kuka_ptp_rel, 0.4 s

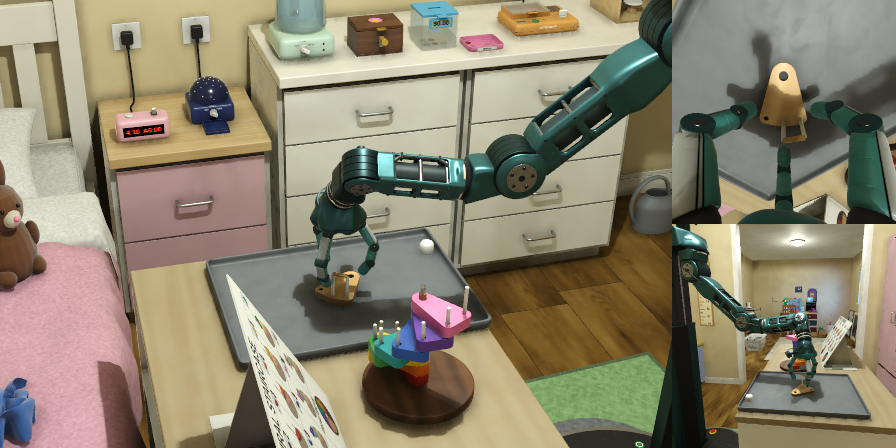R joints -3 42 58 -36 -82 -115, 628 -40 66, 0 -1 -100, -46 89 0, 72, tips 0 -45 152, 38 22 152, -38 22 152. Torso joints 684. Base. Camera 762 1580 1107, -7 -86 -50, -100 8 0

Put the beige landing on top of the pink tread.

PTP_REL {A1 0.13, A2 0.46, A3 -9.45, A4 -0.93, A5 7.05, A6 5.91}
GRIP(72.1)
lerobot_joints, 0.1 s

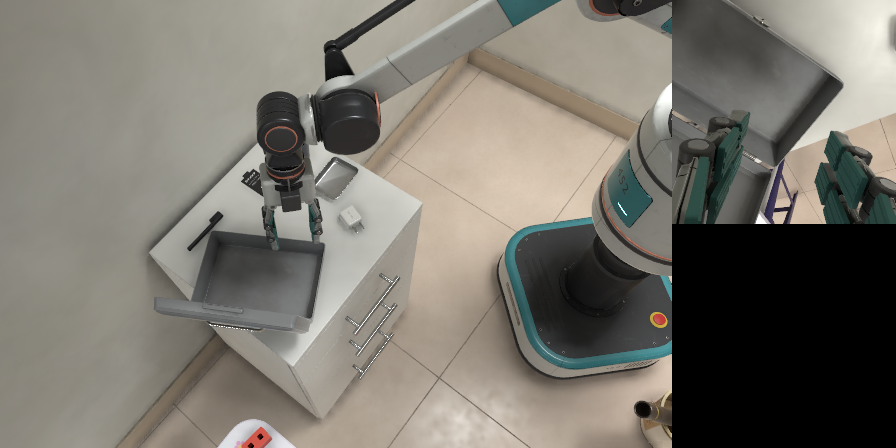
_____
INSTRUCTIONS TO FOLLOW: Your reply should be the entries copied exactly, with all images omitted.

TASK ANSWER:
kuka_ptp_rel, 0.4 s

R joints -3 42 58 -36 -82 -115, 628 -40 66, 0 -1 -100, -46 89 0, 72, tips 0 -45 152, 38 22 152, -38 22 152. Torso joints 684. Base. Camera 762 1580 1107, -7 -86 -50, -100 8 0

Put the beige landing on top of the pink tread.

PTP_REL {A1 0.13, A2 0.46, A3 -9.45, A4 -0.93, A5 7.05, A6 5.91}
GRIP(72.1)
lerobot_joints, 0.1 s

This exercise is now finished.